A small example of a debugging fixture
This pattern is simple, but it helps me gather evidence without cluttering test logic:
import { test } from '@playwright/test';
test.beforeEach(async ({ page }) => {
page.on(‘console’, msg => console.log([console:${msg.type()}] ${msg.text()}));
page.on(‘pageerror’, err => console.log([pageerror] ${err.message}));
page.on(‘requestfailed’, req => console.log([requestfailed] ${req.url()} ${req.failure()?.errorText}));
});
I keep this in a shared debugging helper and enable it only for failing specs or CI reruns. That keeps normal runs quiet while preserving enough observability when things break.
Knowing when the bug is in the app, not the test
One of the hardest parts of browser test debugging is admitting that the test may be revealing a product bug, not a test bug. The clues are usually in the combination of artifacts:
- trace shows the interaction happened correctly
- console shows a frontend exception or hydration problem
- request timing shows the data arrived late or failed
- assertion fails because the UI never completed the intended state
At that point, rewriting the test is the wrong fix. The test is doing its job by catching a real issue.
This is why I prefer to document the failure path clearly before changing anything. It helps separate test fragility from application instability.
What I change after I understand the failure
Once I know the root cause, I choose the smallest reliable fix.
Possible outcomes:
- improve locator quality
- wait on the correct state instead of a guessed delay
- fix test data seeding or cleanup
- isolate shared state between tests
- adjust CI browser configuration or viewport to match intended coverage
- fix an app race condition or rendering issue
- replace a brittle assertion with a more meaningful one
If the issue is a genuine race in the application, I fix the application. If the issue is a test that assumes an instant transition, I fix the test. If the issue is environment drift, I fix the environment and lock it down.
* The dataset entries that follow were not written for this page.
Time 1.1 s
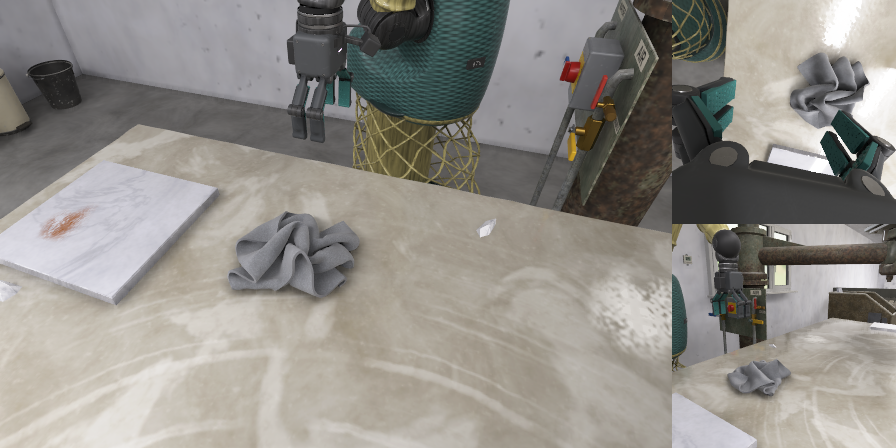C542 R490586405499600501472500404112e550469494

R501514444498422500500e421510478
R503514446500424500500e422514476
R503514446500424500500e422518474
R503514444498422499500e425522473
A simple mental model for future failures
I have found it useful to think about CI-only browser failures in three layers:
- What the browser did, captured by trace
- What the app said, captured by console logs
- What the network did, captured by request timing
If all three agree, the root cause is usually obvious. If they disagree, that disagreement is often the clue.
For example:
- trace says the click happened, console says an exception occurred, network says the API returned 500, the app bug is likely real
- trace says the element never became actionable, console is clean, network is slow, the problem is probably timing or loading state
- trace says the navigation happened, console shows an auth error, network shows redirect loops, the issue is likely environment or session setup
That is the practical value of combining these signals, they give you a reproducible explanation instead of a vague flake.
Final thoughts
The best way I know to reproduce CI-only browser failures with Playwright is to stop treating them like random flakes and start treating them like evidence collection problems. Traces show the sequence, console logs show runtime health, and network timing shows whether the app was actually ready when the test moved forward.
If you build a habit of preserving those artifacts on failure, you will spend less time guessing, less time adding brittle waits, and more time fixing the real issue, whether that issue lives in the test, the app, or the CI environment.
For teams doing serious browser test debugging, this workflow also improves code review quality. It makes failure discussions concrete. Instead of debating whether a test is flaky, you can point to the exact request, console error, or DOM transition that caused the test to fail.
That is the difference between reacting to CI and actually understanding it.